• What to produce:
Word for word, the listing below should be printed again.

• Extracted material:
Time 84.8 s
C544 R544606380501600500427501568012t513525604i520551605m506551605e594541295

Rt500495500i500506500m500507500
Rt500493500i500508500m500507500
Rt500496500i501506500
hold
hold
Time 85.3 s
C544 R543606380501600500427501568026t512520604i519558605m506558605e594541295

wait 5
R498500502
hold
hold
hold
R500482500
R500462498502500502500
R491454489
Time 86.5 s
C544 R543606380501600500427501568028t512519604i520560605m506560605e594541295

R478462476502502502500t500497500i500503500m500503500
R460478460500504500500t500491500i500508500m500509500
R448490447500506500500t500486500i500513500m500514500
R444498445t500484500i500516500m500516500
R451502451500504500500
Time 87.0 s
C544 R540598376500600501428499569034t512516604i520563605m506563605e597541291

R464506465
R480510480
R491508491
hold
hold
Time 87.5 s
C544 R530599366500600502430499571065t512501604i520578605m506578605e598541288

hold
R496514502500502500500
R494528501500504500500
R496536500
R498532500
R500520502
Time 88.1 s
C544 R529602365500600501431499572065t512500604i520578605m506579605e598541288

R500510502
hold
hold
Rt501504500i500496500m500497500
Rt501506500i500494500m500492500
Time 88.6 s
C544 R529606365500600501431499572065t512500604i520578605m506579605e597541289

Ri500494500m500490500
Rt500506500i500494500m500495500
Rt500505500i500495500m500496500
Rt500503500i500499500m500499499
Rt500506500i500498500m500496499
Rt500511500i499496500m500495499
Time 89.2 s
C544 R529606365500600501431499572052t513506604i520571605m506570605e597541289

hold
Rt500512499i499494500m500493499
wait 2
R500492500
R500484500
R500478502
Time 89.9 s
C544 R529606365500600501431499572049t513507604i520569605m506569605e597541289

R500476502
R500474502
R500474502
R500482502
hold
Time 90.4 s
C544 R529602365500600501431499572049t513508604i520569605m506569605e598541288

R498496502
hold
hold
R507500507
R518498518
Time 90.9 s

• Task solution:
Time 84.8 s
C544 R544606380501600500427501568012t513525604i520551605m506551605e594541295

Rt500495500i500506500m500507500
Rt500493500i500508500m500507500
Rt500496500i501506500
hold
hold
Time 85.3 s
C544 R543606380501600500427501568026t512520604i519558605m506558605e594541295

wait 5
R498500502
hold
hold
hold
R500482500
R500462498502500502500
R491454489
Time 86.5 s
C544 R543606380501600500427501568028t512519604i520560605m506560605e594541295

R478462476502502502500t500497500i500503500m500503500
R460478460500504500500t500491500i500508500m500509500
R448490447500506500500t500486500i500513500m500514500
R444498445t500484500i500516500m500516500
R451502451500504500500
Time 87.0 s
C544 R540598376500600501428499569034t512516604i520563605m506563605e597541291

R464506465
R480510480
R491508491
hold
hold
Time 87.5 s
C544 R530599366500600502430499571065t512501604i520578605m506578605e598541288

hold
R496514502500502500500
R494528501500504500500
R496536500
R498532500
R500520502
Time 88.1 s
C544 R529602365500600501431499572065t512500604i520578605m506579605e598541288

R500510502
hold
hold
Rt501504500i500496500m500497500
Rt501506500i500494500m500492500
Time 88.6 s
C544 R529606365500600501431499572065t512500604i520578605m506579605e597541289

Ri500494500m500490500
Rt500506500i500494500m500495500
Rt500505500i500495500m500496500
Rt500503500i500499500m500499499
Rt500506500i500498500m500496499
Rt500511500i499496500m500495499
Time 89.2 s
C544 R529606365500600501431499572052t513506604i520571605m506570605e597541289

hold
Rt500512499i499494500m500493499
wait 2
R500492500
R500484500
R500478502
Time 89.9 s
C544 R529606365500600501431499572049t513507604i520569605m506569605e597541289

R500476502
R500474502
R500474502
R500482502
hold
Time 90.4 s
C544 R529602365500600501431499572049t513508604i520569605m506569605e598541288

R498496502
hold
hold
R507500507
R518498518
Time 90.9 s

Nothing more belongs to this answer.